The NBA and NHL have seemingly embraced it, to a degree, since 1994.

That's when Toronto entered the NBA as an expansion team. Both leagues permitted ITT Corp., a conglomerate owning three Vegas casinos at the time, to purchase half of the NBA Knicks and NHL Rangers.

In return, their sports books -- Ontario's lottery and ITT's casinos -- were forced by the leagues to remove any hockey and basketball betting from their wagering.

That set a precedent for the Maloof family, who bought limited ownership in 1998 and a controlling interest in 1999 of the Kings, likewise erasing the NBA from their sports book.

With the WNBA's New York Liberty and Sacramento Monarchs falling under those ITT and Maloof ownerships as well, it wasn't such a radical departure for the league to relocate the Orlando Miracle to a casino, the Mohegan Sun, and rename the team the Connecticut Sun.

The NHL also gave its blessing to the Calgary Flames, whose officials two years ago applied to place a casino in their arena. Last summer, however, those efforts were redirected toward a stand-alone parlor. And last month, NHL commissioner Gary Bettman said he had no problem with the Penguins operating a slots parlor and using the revenue to build an arena.

As for Major League Baseball, it has accepted advertising from casinos. Dodger Stadium and Bank One Ballpark have Las Vegas signs.

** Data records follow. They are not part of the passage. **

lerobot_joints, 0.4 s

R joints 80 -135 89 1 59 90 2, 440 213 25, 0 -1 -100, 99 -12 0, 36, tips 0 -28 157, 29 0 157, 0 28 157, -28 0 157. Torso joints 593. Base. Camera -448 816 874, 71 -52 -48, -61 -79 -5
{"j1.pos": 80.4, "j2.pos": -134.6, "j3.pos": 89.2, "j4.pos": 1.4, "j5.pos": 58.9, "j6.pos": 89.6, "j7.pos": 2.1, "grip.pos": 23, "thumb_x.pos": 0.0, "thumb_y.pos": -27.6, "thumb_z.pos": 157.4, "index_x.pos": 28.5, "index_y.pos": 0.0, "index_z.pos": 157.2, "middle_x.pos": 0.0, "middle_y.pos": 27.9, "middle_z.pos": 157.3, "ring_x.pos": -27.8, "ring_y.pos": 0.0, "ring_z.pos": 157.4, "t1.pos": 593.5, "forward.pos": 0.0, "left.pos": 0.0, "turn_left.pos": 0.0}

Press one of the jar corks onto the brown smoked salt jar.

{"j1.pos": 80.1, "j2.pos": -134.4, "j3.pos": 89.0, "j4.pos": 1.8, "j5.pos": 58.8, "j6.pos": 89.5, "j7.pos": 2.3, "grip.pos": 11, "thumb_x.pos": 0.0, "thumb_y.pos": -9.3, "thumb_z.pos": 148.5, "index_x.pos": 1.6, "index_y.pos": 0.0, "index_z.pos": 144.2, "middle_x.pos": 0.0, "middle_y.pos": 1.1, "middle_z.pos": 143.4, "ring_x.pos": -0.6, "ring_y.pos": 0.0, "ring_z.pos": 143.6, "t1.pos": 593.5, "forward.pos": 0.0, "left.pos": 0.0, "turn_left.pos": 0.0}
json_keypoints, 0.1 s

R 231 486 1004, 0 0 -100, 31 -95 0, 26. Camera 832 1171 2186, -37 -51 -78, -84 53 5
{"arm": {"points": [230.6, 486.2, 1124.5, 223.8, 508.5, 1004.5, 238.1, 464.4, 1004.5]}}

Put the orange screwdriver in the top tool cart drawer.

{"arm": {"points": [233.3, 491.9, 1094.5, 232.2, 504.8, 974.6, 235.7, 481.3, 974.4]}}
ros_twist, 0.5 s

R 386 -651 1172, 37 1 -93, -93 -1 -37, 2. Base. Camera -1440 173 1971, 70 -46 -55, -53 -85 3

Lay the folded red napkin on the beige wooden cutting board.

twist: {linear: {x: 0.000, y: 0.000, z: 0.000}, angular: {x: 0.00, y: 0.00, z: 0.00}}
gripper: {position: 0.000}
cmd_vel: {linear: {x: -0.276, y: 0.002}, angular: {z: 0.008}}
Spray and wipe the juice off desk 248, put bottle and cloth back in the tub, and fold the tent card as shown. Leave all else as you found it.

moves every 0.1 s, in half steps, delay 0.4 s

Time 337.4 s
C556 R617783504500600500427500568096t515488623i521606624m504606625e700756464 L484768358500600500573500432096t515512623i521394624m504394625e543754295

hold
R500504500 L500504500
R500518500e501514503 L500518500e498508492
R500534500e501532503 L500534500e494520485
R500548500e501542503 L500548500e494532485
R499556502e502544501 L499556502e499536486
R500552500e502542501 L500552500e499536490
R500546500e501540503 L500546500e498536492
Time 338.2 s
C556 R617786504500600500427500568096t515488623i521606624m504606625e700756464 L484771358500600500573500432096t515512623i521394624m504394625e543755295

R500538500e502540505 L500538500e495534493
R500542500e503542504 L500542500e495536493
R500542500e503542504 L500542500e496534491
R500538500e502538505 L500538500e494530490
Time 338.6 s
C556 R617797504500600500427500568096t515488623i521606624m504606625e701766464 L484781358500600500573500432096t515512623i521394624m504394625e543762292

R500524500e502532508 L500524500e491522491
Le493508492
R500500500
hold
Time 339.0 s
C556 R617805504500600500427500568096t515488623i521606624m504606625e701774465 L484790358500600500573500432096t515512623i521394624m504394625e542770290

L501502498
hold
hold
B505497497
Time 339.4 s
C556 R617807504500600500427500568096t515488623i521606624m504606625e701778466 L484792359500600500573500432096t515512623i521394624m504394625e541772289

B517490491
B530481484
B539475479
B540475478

Could baseball relocate the Expos to Las Vegas? Officials there have plans for a $420 million, retractable-roof stadium behind Bally's and Paris Las Vegas. Major League baseball's relocation committee members have twice visited the tourist destination and America's fastest-growing city, but some baseball insiders are putting odds on Northern Virginia and Washington, D.C., as the front-runners for the franchise.

In Pennsylvania, legislation approved last month allows slots licenses at up to 14 venues in the state -- seven at racetracks, five at stand-alone locations (including one in Pittsburgh and two in Philadelphia) and two smaller casinos at resort hotels. That's a total of 61,000 slot machines.

The Penguins have indicated they will pursue the license for a parlor in Downtown Pittsburgh for up to 5,000 slot machines and then use future revenue as a way to finance a new arena.

"If they can get that done, obviously that's great," said George Maloof. His basketball-operating brothers, Gavin and Joe -- once wooed as potential Penguins partners by previous owner Howard Baldwin -- are striving to get public funding to help build a new Kings arena in downtown Sacramento. "It's a great revenue boost."

Then the casino owner added, almost sounding envious: "Sixty-thousand slots. That's a lot of machines."